The Content Navigator empowers users to swiftly search for specific information across multiple uploaded documents in various formats. It's designed with a user-friendly interface and powerful search capabilities, making it a breeze to find relevant data in large sets of documents.
- Multi-Format Support: Upload and search across documents in various formats such as 'pdf', 'doc', 'docx', 'csv', 'json', 'txt', 'htm', 'html', 'ppt', and 'pptx'.
- Flexible Search Options: Specify the exact information you want to search for in each document.
- Traceability: View search results along with a trace of the relevant documents.
- Scalability: Handle large content by integrating with external vector databases using PineCone API.
Please note that by default, the app tries to use in-memory embedding for all document content. However, in case of extensive content combining all uploaded documents, the app conveniently uses the PineCone Vector Database.
We split the UI into two pieces to accommodate details in snapshots.
-
Clone the repository:
git clone https://github.com/your-username/document-searcher.git
-
Navigate to the project directory
cd document-searcher
-
Install Poetry using pip (if not already installed):
pip install poetry
-
Activate the virtual environment using Poetry:
pip shell
-
Install the project dependencies using Poetry:
poetry install
Create a .env
file in the root directory of the project:
-
Add your own OpenAI API key as:
OPENAI_API_KEY = 'your-key-here'
-
In order to handle large document content, the app will use
PineCone
vector database.
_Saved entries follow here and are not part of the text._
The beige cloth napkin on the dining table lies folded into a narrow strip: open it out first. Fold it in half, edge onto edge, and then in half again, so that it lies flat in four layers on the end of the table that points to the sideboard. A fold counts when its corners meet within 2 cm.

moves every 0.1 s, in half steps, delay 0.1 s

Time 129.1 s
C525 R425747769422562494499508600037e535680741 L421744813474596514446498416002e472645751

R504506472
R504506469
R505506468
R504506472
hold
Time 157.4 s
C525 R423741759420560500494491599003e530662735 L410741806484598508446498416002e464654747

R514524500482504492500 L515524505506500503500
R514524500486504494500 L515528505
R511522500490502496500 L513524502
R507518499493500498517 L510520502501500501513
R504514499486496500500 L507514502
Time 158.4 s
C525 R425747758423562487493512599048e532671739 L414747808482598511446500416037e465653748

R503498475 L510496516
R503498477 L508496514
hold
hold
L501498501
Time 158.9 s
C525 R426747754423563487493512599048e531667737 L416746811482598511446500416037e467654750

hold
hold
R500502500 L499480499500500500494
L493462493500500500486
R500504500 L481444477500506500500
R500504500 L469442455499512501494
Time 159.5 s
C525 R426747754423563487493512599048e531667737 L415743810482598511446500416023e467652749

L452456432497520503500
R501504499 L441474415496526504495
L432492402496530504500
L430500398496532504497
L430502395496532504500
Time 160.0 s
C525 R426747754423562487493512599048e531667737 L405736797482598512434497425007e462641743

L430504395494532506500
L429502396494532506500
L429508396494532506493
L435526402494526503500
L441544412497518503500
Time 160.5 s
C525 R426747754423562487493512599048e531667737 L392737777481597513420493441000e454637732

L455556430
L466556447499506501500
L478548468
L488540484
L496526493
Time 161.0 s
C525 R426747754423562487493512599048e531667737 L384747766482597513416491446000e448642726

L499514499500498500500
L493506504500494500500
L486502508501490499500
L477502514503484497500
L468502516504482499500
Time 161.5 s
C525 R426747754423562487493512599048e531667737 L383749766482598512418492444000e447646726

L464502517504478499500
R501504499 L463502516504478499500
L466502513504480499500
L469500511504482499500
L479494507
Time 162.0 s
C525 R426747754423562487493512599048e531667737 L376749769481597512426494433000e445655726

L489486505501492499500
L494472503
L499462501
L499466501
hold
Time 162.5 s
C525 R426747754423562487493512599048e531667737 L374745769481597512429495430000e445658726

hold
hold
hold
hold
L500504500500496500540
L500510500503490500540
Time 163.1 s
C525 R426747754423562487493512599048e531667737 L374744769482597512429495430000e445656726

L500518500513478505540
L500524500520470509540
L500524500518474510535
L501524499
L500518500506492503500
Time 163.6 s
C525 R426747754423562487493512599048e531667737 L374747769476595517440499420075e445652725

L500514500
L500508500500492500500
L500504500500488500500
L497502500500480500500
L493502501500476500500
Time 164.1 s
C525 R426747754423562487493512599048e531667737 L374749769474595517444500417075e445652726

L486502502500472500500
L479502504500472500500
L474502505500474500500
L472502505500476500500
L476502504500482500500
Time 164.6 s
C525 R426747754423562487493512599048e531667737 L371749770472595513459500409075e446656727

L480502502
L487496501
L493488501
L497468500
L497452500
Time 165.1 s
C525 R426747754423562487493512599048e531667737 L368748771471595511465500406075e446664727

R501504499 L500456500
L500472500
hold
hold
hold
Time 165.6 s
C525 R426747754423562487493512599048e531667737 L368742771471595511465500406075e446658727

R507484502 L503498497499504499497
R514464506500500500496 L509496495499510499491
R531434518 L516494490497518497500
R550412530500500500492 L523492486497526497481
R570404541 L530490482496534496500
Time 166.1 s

Please set up your PineCone API key:PINECONE_API_KEY = 'your_pinecone_api_key'
-
After installing the dependencies, you can run the Streamlit app in the root directory by executing the following command:
streamlit run app.py
-
Please follow the prompts and upload your documents in the permitted formats.
-
Specify the information you want to search for.
-
The app will search the requested information, display the results and the trace of relevant documents.
This project is licensed under the MIT License - see the LICENSE file for details.